Mr. Leonard scrutinized him somewhat anxiously; it suddenly occurred to the old minister that Felix was looking more delicate than his wont this spring. Well, he had studied hard all winter, and he was certainly growing very fast. When vacation came he must be sent away for a visit.

"They tell me Naomi Clark is real sick," said Janet. "She has been ailing all winter, and now she's fast to her bed. Mrs. Murphy says she believes the woman is dying, but nobody dares tell her so. She won't give in she's sick, nor take medicine. And there's nobody to wait on her except that simple creature, Maggie Peterson."

"I wonder if I ought to go and see her," said Mr. Leonard uneasily.

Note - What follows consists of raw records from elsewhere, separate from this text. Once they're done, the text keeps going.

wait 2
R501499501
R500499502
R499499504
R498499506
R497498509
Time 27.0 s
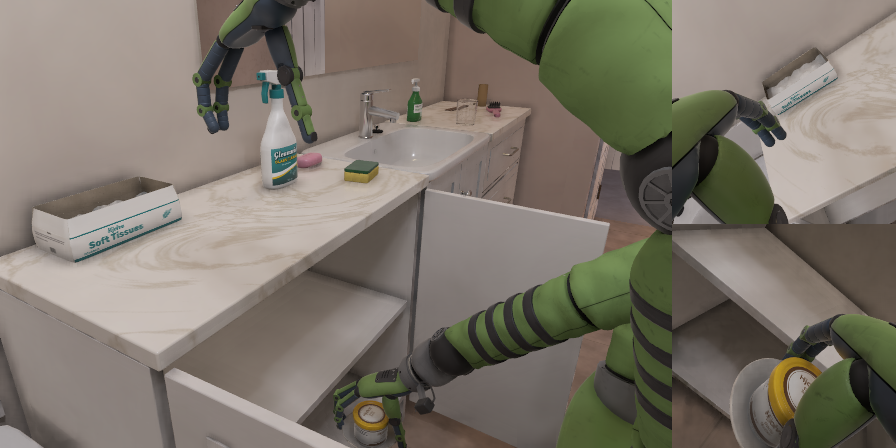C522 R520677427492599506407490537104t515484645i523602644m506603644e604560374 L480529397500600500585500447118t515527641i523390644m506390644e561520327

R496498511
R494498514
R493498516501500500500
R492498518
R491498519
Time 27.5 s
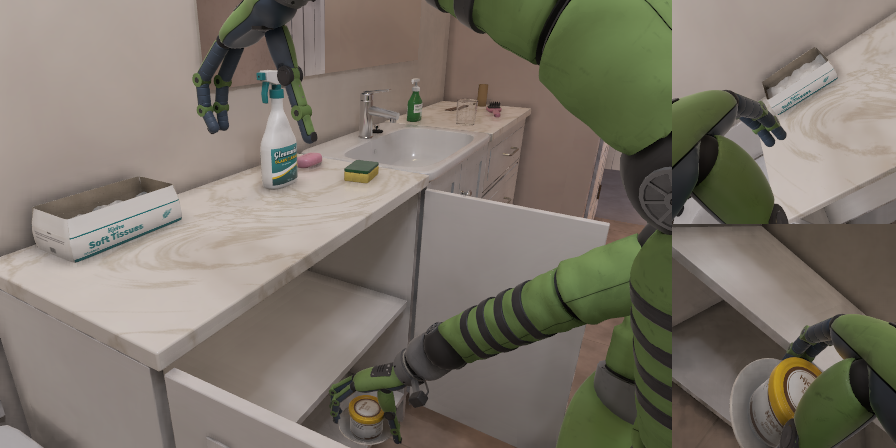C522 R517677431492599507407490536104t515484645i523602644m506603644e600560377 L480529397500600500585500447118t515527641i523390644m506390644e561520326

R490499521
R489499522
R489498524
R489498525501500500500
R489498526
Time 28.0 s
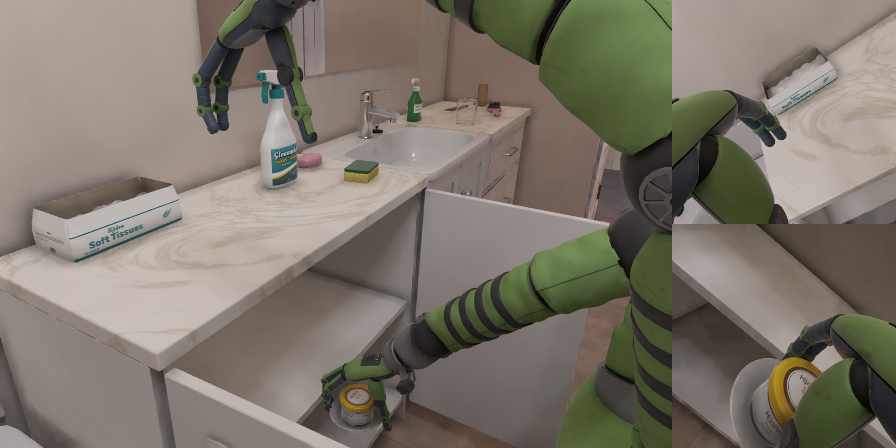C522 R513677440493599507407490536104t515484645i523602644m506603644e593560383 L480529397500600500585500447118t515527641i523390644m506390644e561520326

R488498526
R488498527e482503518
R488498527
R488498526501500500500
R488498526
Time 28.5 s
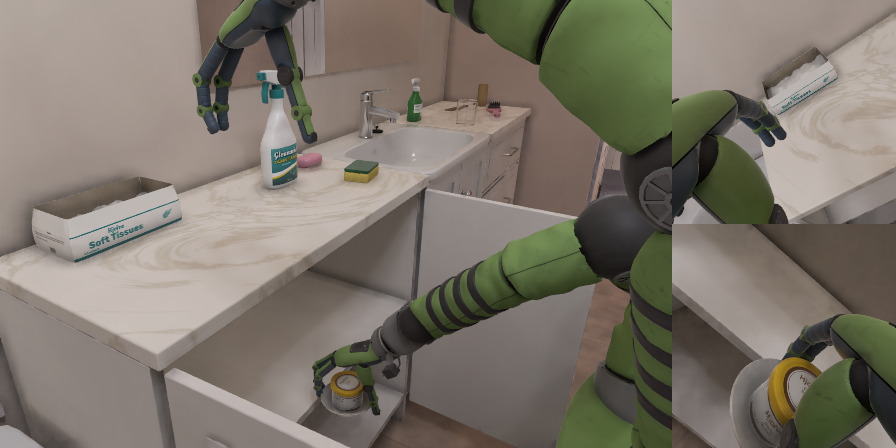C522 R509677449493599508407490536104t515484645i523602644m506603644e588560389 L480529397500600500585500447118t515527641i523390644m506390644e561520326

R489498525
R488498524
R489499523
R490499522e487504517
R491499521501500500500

"What use would it be to bother yourself? You know she wouldn't see you—she'd shut the door in your face like she did before. She's an awful wicked woman—but it's kind of terrible to think of her lying there sick, with no responsible person to tend her."

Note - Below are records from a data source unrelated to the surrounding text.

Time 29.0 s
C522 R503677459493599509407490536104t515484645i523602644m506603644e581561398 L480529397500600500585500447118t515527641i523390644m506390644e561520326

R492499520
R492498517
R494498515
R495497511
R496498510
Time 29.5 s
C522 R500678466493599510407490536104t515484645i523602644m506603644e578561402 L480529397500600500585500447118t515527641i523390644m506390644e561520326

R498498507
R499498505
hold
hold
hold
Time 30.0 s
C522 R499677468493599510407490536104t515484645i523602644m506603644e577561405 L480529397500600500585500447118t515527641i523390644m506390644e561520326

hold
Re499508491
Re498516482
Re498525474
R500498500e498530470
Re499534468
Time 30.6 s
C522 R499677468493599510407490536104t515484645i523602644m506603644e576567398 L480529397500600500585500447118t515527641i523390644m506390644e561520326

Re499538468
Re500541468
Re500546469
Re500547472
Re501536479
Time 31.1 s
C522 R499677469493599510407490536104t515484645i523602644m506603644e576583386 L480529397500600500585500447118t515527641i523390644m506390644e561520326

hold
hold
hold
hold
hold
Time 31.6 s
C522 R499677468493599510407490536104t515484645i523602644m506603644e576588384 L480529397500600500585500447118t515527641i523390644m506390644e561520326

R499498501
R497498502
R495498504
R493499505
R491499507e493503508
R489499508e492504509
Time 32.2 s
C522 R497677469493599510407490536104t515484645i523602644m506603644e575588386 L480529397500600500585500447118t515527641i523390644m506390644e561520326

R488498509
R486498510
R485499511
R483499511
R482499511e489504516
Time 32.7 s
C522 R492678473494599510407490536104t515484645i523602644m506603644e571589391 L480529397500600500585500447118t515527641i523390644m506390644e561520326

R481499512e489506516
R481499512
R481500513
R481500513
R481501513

"Naomi Clark is a bad woman and she lived a life of shame, but I like her, for all that," remarked Felix, in the grave, meditative tone in which he occasionally said rather startling things.

Mr. Leonard looked somewhat reproachfully at Janet Andrews, as if to ask her why Felix should have attained to this dubious knowledge of good and evil under her care; and Janet shot a dour look back which, being interpreted, meant that if Felix went to the district school she could not and would not be held responsible if he learned more there than arithmetic and Latin.

"What do you know of Naomi Clark to like or dislike?" she asked curiously. "Did you ever see her?"

"Oh, yes," Felix replied, addressing himself to his cherry preserve with considerable gusto. "I was down at Spruce Cove one night last summer when a big thunderstorm came up. I went to Naomi's house for shelter. The door was open, so I walked right in, because nobody answered my knock. Naomi Clark was at the window, watching the cloud coming up over the sea. She just looked at me once, but didn't say anything, and then went on watching the cloud. I didn't like to sit down because she hadn't asked me to, so I went to the window by her and watched it, too. It was a dreadful sight—the cloud was so black and the water so green, and there was such a strange light between the cloud and the water; yet there was something splendid in it, too. Part of the time I watched the storm, and the other part I watched Naomi's face. It was dreadful to see, like the storm, and yet I liked to see it.

"After the thunder was over it rained a while longer, and Naomi sat down and talked to me. She asked me who I was, and when I told her she asked me to play something for her on her violin,"—Felix shot a deprecating glance at Mr. Leonard—"because, she said, she'd heard I was a great hand at it. She wanted something lively, and I tried just as hard as I could to play something like that. But I couldn't. I played something that was terrible—it just played itself—it seemed as if something was lost that could never be found again. And before I got through, Naomi came at me, and tore the violin from me, and—SWORE. And she said, 'You big-eyed brat, how did you know THAT?' Then she took me by the arm—and she hurt me, too, I can tell you—and she put me right out in the rain and slammed the door."